The vendor initially commenced proceedings in the Supreme Court to seek a declaration that presentation of the letters of credit could be made by 1.30pm Singapore time on 3 March 2015 and the issuer would be liable to make payment under the letters. Justice Hammerschlag made the following findings:

  1. All types of letters of credit require the beneficiary to comply strictly with the terms of the letter of credit in order to invoke the issuing Bank's commitment. In this instance that meant compliance strictly with the requirements set out in clause 2 of each of the letters of credit.
  2. The effect of the sale agreement was to provide that the final instalment must be paid on 3 March 2015 which was the next business day in Western Australia after 28 February because of the operation of the boilerplate provision at clause 1(g) in the sale agreement.
  3. The final date by which the letter of credit could be presented when taking into account the expiry date of the letters of credit and the impact of International Standby Practice ISP98 was 2 March 2015.
  4. The final instalment amount under the sale agreement only becomes due and payable on 3 March 2015 and that the vendor would not be able to provide a declaration on 2 March 2015 that such amount was due and payable.

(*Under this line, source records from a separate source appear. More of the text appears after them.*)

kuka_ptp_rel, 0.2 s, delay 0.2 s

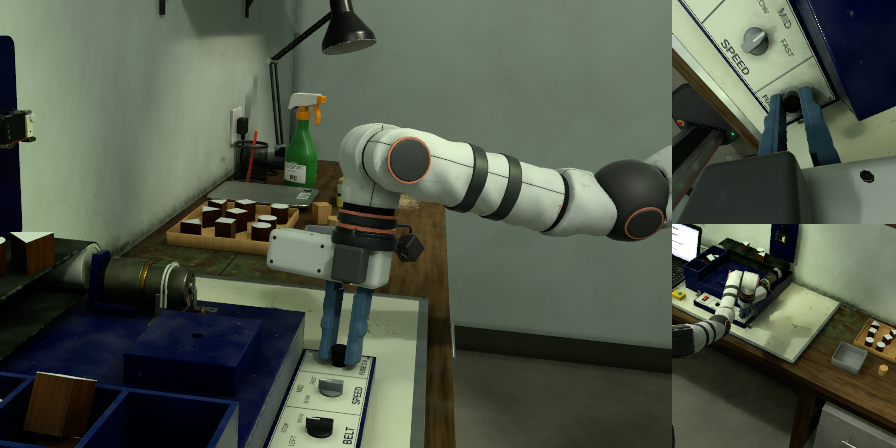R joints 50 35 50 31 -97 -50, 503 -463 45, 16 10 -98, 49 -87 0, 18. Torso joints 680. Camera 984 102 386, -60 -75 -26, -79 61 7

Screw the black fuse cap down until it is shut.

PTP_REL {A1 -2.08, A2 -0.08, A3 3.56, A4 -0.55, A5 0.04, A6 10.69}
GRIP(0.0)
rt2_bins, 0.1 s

The vendor submitted that the final payment obligation was still due and payable on the due date (ie 28 February or 1 March 2015) and that clause 1.2(g) of the sale agreement did not displace that obligation but merely operated to shield the buyer from the consequences of not paying on that day itself. This argument was not accepted by the Primary Judge.

Conclusions of the Court of Appeal

The Court of Appeal confirmed the decision of the Primary Judge.

The Court of Appeal confirmed, and the parties accepted, that the letters of credit are stand alone instruments and that the obligations of the issuing bank to pay under them were not to be determined by reference to any provision of the sale agreement. This principle is founded on the importance of a letter of credit being the equivalent of a cash payment.

The Court of Appeal indicated, among other things, that because the letters of credit required the vendor to declare that the amount claimed was due and payable to it, it would be necessary to look at the terms of the sale agreement to determine whether, on a particular day, the amount claimed can properly be said to be due and payable. The Court of Appeal concluded that the final instalment, instead of being payable on 28 February 2015 or 1 March 2015, was now payable on 3 March 2015, which was the next business day in Western Australia after 28 February and that prior to that date the vendor had no legal entitlement to maintain an action to recover that amount. The Court of Appeal concluded that each letter of credit would expire no later than 2 March 2015 and therefore dismissed the appeal. The consequence, which is severe, was that the issuing bank was not required to pay to the vendor the final amount that was due to it under the sale agreement.

The decision reinforces the importance of:

  1. allowing sufficient time for a beneficiary to comply strictly with the terms of a letter of credit prior to its expiry; and
  2. reconciling the obligations of a party in respect of the underlying transaction document with the mechanism for payment of the credit given in respect of those obligations.

The content of this article is intended to provide a general guide to the subject matter. Specialist advice should be sought about your specific circumstances.